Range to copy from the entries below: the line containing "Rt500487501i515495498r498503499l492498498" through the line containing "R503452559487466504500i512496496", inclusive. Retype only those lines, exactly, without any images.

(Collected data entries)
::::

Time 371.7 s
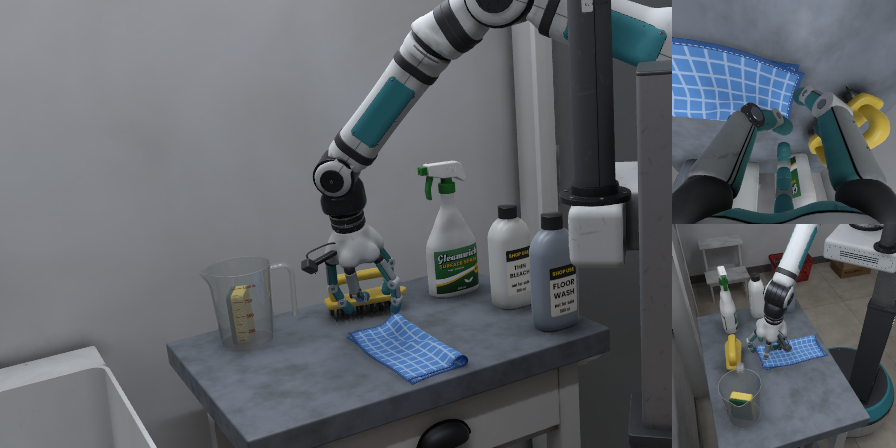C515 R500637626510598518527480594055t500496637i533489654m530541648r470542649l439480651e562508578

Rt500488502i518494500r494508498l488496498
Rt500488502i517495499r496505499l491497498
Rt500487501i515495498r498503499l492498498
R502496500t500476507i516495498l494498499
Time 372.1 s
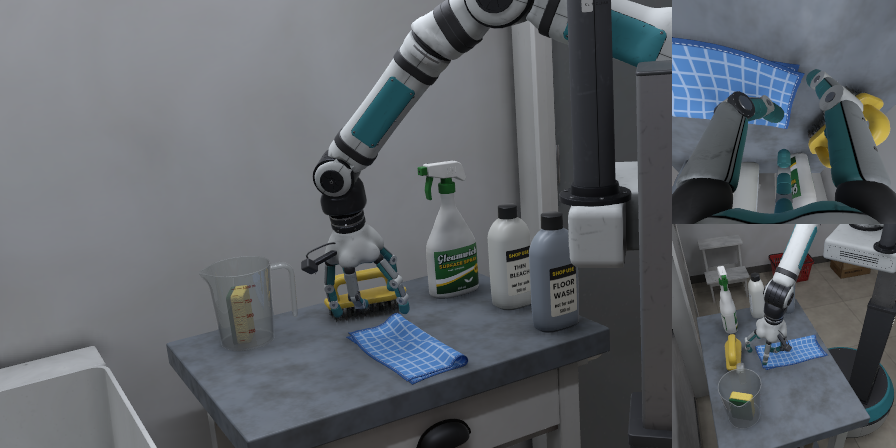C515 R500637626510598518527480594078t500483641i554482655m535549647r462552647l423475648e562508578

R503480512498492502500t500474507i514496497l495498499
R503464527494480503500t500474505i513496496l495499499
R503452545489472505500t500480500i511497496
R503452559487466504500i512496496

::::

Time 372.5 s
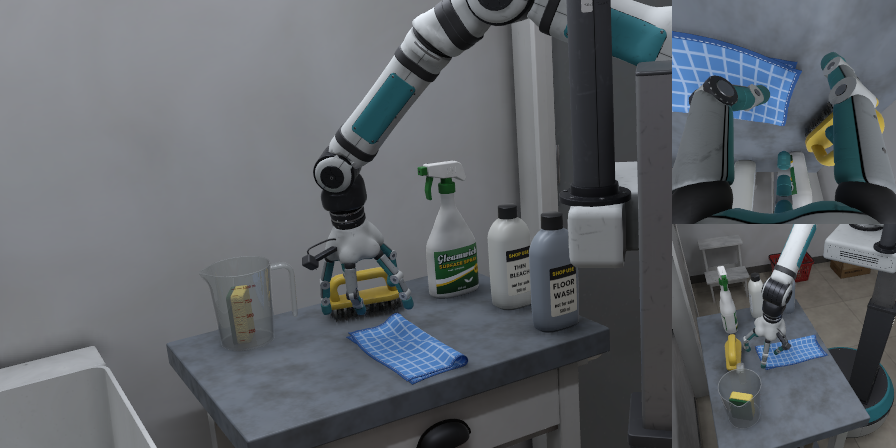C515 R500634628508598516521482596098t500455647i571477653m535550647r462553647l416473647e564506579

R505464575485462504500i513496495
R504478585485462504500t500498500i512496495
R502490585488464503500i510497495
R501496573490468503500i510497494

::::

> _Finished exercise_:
Rt500487501i515495498r498503499l492498498
R502496500t500476507i516495498l494498499
Time 372.1 s
C515 R500637626510598518527480594078t500483641i554482655m535549647r462552647l423475648e562508578

R503480512498492502500t500474507i514496497l495498499
R503464527494480503500t500474505i513496496l495499499
R503452545489472505500t500480500i511497496
R503452559487466504500i512496496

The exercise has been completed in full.